Assignment 8: Flow, Thanks

Discussion: December 19th
Deadline: December 18th, 20:00

This week, we will get to know Flow-based generative models. These are a bit special in that they do not really provide state-of-the-art models, yet other model types based on the idea of flows are currently among the top performing models. As such, you should likely scale back your expectations compared to autoregressive models. On the other hand, trainings tends to be faster and is more straightforward, as we only have to train a single model, rather than the two-step process of VQVAE -> Autoregressor.

Unfortunately, the relatively simple “classic” Flow models really don’t perform well.

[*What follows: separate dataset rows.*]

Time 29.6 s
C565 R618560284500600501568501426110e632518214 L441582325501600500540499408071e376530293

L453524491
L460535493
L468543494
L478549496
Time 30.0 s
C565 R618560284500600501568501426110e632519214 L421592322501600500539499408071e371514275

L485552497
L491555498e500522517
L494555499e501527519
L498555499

On the other hand, more complex extensions tend to very involved in terms of mathematics and implementation. As such, we will have to settle for a compromise and just explore that a bit. The code can be found in the repository as usual, in lgm.flow and associated notebooks.

NICE

The OG deep Flow model is NICE. We include this in the repository for reference, but this model does not perform on par with pretty much any other framework we have seen so far in the class. Still, it is comparetively simple and can be implemented without too many issues, so it serves as a good benchmark for your understanding of the general flow paradigm.

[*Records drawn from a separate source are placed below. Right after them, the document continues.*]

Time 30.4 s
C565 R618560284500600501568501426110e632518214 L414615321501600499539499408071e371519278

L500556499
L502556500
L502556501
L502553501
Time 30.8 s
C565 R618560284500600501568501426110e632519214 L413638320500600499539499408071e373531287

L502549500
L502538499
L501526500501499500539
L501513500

As such, your first task is to implement the missing pieces of the model. This consists of two parts:

The full model, which is a sequence of additive coupling layers plus a scaling layer at the end.
The individual coupling layers, which split the input into two parts and transform one based on a function of the other, leaving the latter unchanged.

This allows us to transform inputs from a complex distribution (i.e. the data) into a simple prior, like a standard Gaussian. Training is then simple: We minimize the negative log-likelihood, which is easy to compute thanks to the flow framework. Some relevant sections in the paper include:

The end of section 1, or section 3.2 on the coupling layers.
Section 3.3 on the scaling layer.
Sections 2 and/or 3.3 on the negative log-likelihood.
Section 3.4 on choosing a prior.
Figure 3 (section 5) on architectures.

We include a notebook with some simple 2D toy data you can use to test your implementation. A correct setup should be able to fit this easily. You can also move on to “real” datasets, but don’t expect good results. The paper shows some samples: Even MNIST doesn’t work too well, and anything beyond that is pretty much hopeless.

Glow

To let you experience a Flow model that works somewhat better, we also implement the Glow architecture. This is essentially an extension of RealNVP, which in turn is an improvement over NICE. The main differences to NICE are:

Convolutions instead of MLPs.
Affine coupling layers (shift and scale) instead of additive (shift only).
Normalization layers in between coupling layers.
A multi-scale architecture that factors out variables at each scale for efficiency.
Learned mixing of channels via invertible 1x1 convolutions instead of predetermined splitting of the inputs.

In terms of implementation, this is likely the most difficult model we will consider in this class. As such, this has been fully implemented already, allowing you to focus on experimentation. You should try to simply get a strong generative model on a dataset of your choice. Some issues to tackle include:

Flow models tend to be extremely size- and parameter-hungry for some reason.
- For example, even the NICE architecture on MNIST has around 20 million parameters.
- Glow architectures are even worse, with the paper (see tables in Appendix C) using at least 32 coupling layers per level of the multi-scale architecture, with at least 3 levels depending on image size, and 3 convolutions per coupling layer. This implies at least 300 convolutional layers in total, and they also choose them to be fairly wide (512 channels throughout). These models are absurdly large, so prepare to go pretty big.
- The Glow authors also seem to train their models for close to 2000 epochs. :)
Unfortunately, large and deep models tend to lead to instability, which seems especially problematic with the various scaling components in Flow models. You may need to rein in the training process through stabilizing changes such as smaller learning rates.
- Note that weight decay can sometimes lead to its own underfitting/stability issues, as it seems to negatively affect the flexibility of the scaling components.
- You could try changing the scale_fn to something besides the classic exp. For example, the official OpenAI code has actually swapped this out for sigmoid, directly contradicting the paper…
RealNVP actually models images in logit space rather than pixel values directly. Examples of this are included in the notebook.
Similarly, normalizing the data might help the model learn the correct scaling more easily.

You can be bold here; if many people try many different things, we might end up with a pretty decent model at the end. :) We have been able to achieve FashionMNIST FIDs below 30, although inconsistently, which would be comparable to conditional VAEs from earlier in the class. Or you can read the Glow paper and try to stick als close as possible to all their choices. Up to you!